23.9.09

Vinte e três

Da luta que foi ter meu Atari à luta que é sobreviver com a merreca que a prefeitura me paga, se foram 23 anos. No início desse tempo eu estava descobrindo o que era rock, por que diabos eu tinha que saber quem era Mem de Sá e o que eram capitanias hereditárias. Eu era apenas um sujeito interiorano alienado, querendo o supracitado videogame e um par de tênis "de marca", qualquer uma que não fosse Motoca, Montreal, Kichute ou Conga.

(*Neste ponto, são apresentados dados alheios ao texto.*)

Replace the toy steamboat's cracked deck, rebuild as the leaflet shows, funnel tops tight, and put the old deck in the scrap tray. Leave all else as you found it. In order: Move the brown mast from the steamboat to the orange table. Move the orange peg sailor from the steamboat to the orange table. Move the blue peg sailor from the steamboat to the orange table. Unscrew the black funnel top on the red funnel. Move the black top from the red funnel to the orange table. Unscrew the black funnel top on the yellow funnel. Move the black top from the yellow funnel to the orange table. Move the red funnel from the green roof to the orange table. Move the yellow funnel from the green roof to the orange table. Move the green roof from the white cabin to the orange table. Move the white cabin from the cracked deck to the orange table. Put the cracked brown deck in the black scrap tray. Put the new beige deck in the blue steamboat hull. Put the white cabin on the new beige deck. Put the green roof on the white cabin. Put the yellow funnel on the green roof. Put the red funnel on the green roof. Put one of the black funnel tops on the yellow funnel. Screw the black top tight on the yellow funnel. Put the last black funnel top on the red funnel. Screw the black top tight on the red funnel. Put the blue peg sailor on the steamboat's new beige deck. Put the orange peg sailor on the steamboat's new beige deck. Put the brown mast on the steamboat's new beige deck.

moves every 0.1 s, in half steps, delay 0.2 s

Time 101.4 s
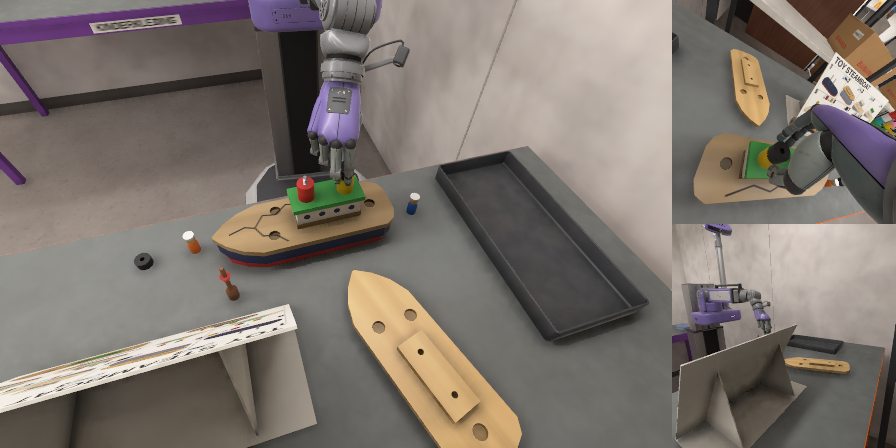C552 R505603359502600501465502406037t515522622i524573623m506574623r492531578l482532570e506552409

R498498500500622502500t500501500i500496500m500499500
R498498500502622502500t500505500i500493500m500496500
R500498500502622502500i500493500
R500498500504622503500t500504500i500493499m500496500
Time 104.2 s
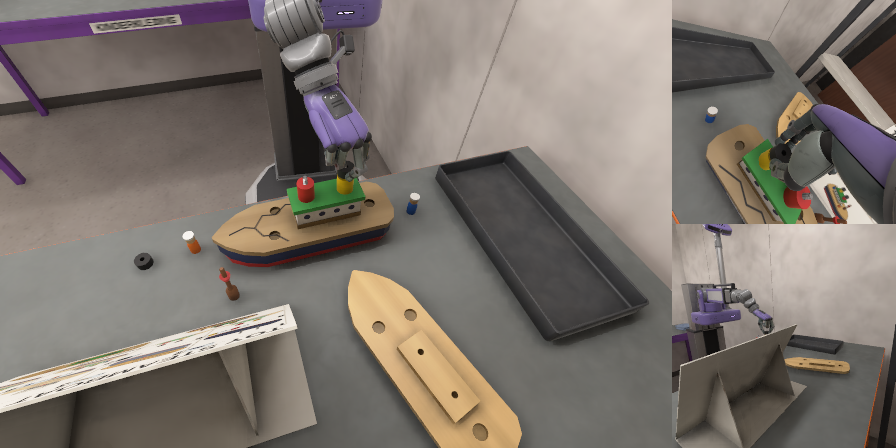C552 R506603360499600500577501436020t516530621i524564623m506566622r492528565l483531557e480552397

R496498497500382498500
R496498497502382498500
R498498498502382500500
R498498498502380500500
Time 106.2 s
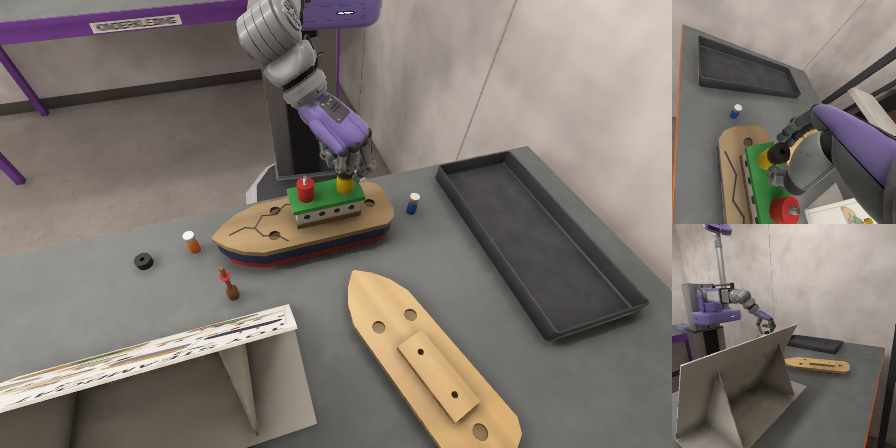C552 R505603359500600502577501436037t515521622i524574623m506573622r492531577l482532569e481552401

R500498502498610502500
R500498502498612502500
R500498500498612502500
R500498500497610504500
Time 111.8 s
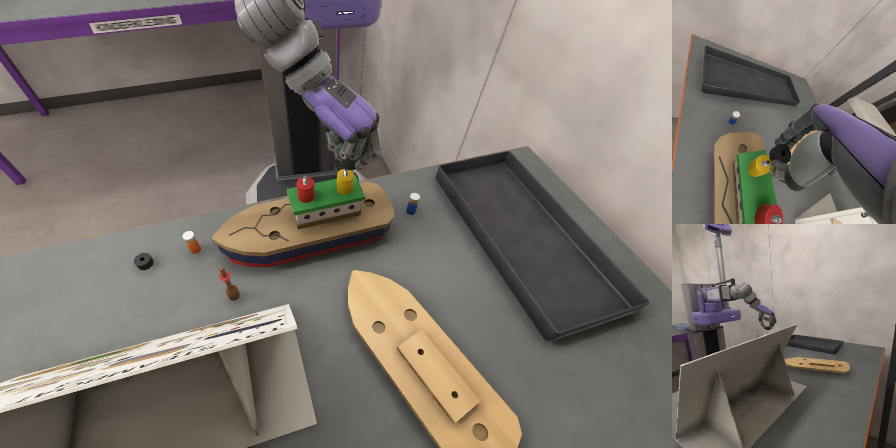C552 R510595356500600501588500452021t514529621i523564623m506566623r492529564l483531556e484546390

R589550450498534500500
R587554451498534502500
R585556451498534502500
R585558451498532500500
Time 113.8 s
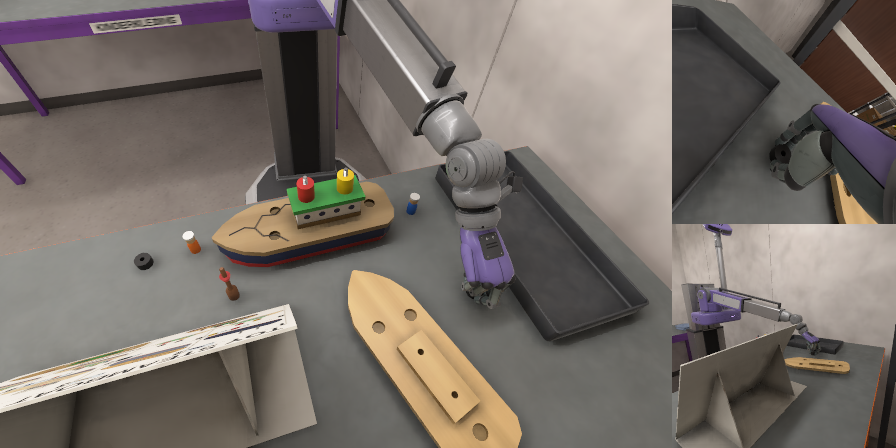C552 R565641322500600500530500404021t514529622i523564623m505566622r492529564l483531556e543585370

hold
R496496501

Nesses 23 anos, eu tive uma terapia de choque musical. Das duplas sertanejas que ouvia e dos cantores populares com quem fazia coro debaixo do chuveiro (Minha interpretação de "Eu vou tirar você desse lugar" merece destaque), passei para a chamada Black Music que ouvia na maior novidade desde a caneta Pilot, a rádio FM, mais especificamente a Bandeirantes - antes de reduzir seu nome e seus neurônios. Ou o chamado "rock", que nada mais era que a versão pop das guitarras. Pra se ter ideia, eu conheci os Beatles não com seus hinos iê-iê-iê ou suas psicodelias, mas com os delírios bregas "Ob-la-di, ob-la-da" e "Lady Madonna". E debaixo do chuveiro comecei a treinar embromation com a versão de Sting para "Eu vou tirar...", chamada "Roxanne".

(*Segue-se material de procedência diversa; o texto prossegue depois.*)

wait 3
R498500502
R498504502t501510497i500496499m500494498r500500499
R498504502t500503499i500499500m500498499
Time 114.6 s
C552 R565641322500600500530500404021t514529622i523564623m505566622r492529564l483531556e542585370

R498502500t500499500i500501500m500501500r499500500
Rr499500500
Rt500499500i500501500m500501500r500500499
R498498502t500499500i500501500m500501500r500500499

Foi durante essas duas décadas que deixei a vida medíocre que minha família apresentou a mim tomar conta por pura inação. Tive chance de cursar o SENAI, quando isso ainda era algo abonador. Meu tio não me apoiou e não tive vontade de lutar com meus próprios recusros. Quando as dificuldades em continuar estudando se tornaram muros, ao invés de escalá-los preferi dizer que era muito difícil transpô-los. Mas nem tudo foi tão ruim: conheci Shakeaspeare, pelo menos algumas frases. Li Drummond, mas não me peça pra recitar. Aprendi a ser só sem que isso me deixasse amargo. Desenvolvi um bom nível de tolerância às adversidades, porém por muito tempo não soube lutar contra elas, pelo menos não com as armas certas.

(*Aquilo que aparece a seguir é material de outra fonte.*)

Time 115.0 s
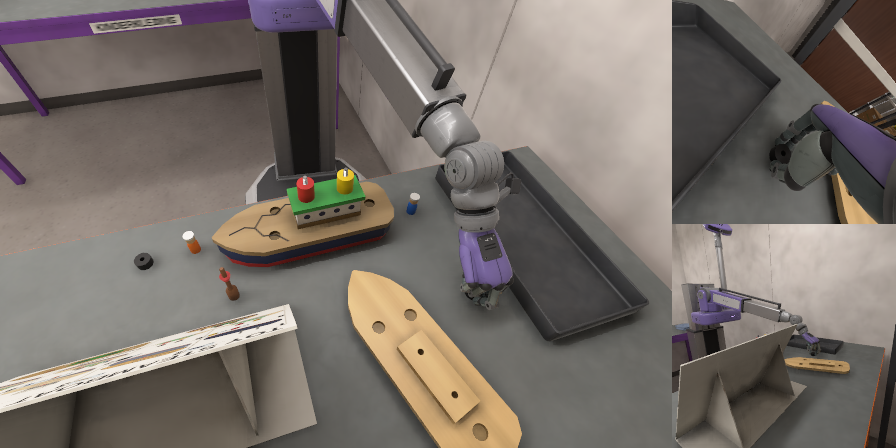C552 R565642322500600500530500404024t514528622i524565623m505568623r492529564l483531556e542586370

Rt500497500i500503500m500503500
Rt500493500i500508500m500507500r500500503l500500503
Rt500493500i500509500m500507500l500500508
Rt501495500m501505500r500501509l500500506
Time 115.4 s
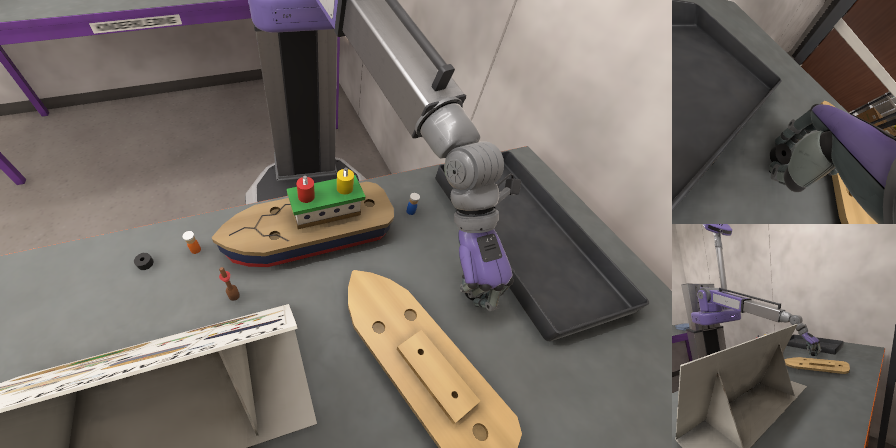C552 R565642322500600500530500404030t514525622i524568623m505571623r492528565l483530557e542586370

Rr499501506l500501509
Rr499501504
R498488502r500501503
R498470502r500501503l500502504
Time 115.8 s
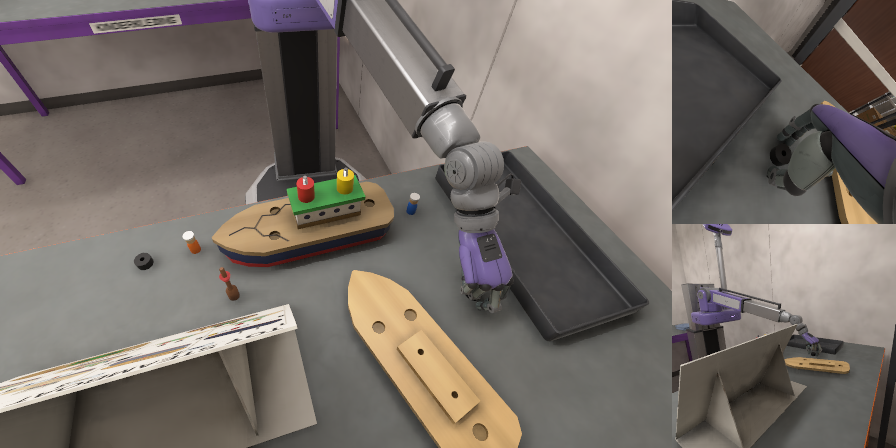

Quando enfim tive discernimento, já era tarde. Não cursei faculdade nenhuma, passei de emprego em emprego sem galgar postos mais altos. Meus sonhos de consumo eram maiores que minhas aspirações pessoais, a morte para quem almeja ter mais que um futuro promissor. Agora sei que gosto de música com levada rocker, guitarras funk, piano jazzy e vocais diáfanos (caraca, pareço um daqueles críticos da Bizz!). Desenvolvi um senso de humor inoportuno e sem graça. Descobri que gosto de sorvete de pistache e isso dá um trabalho do cão, pois a maioria gosta ou de morango ou de chocolate, ou uma mistura dos dois. Aprendi algumas palavras em inglês, outras em espanhol e muitas na minha própria língua. Tornei público meus preconceitos e aceitei cada um deles como os filhos que jamais terei.

23 anos depois, volto a ver a vida sob um retrospecto um pouco mais claro. Cínico, nada inteligente, um bocado arguto em alguns momentos. Com o espaço de praxe para os arrependimentos e as brechas para novos acertos e erros. Poderia ser um desrespeitado professor de Português, por exemplo. Um frustrado jornalista. Um feliz dicionarista. Uma celebridade efêmera de algum programa mundo-cão.

Sou apenas um blogueiro ocasional, que por enquanto também é funcionário público, com nada além de um canudo do ensino médio conseguido em uma eliminação de matérias após uma frustrante temporada em um EJA (Educação para Jovens e Adultos), que tinha versões falastronas, bêbadas, sexistas, conformistas e incapazes de querer algo mais que "uma boa nota" de mim mesmo. Tenho um arremedo de família, pouco respeito dos meus pares, alguns carnês não pagos e uma alegria insana e não justificada toda vez que me levanto cedo para ir ao trabalho.

Respiro meus desejos e espero os próximos 23 anos, já velho demais para exigir algo mais do que um Atari e um par de chinelos.

(Só escrevi isso porque toda vez que leio uma postagem do Rafael Galvão, me sinto o maior troço de merda do Universo. Meus sinceros respeitos por você ser tão brilhante em suas opiniões, principalmente às que divergem das minhas, e por ser o que eu poderia ter sido se eu não fosse tão... eu.)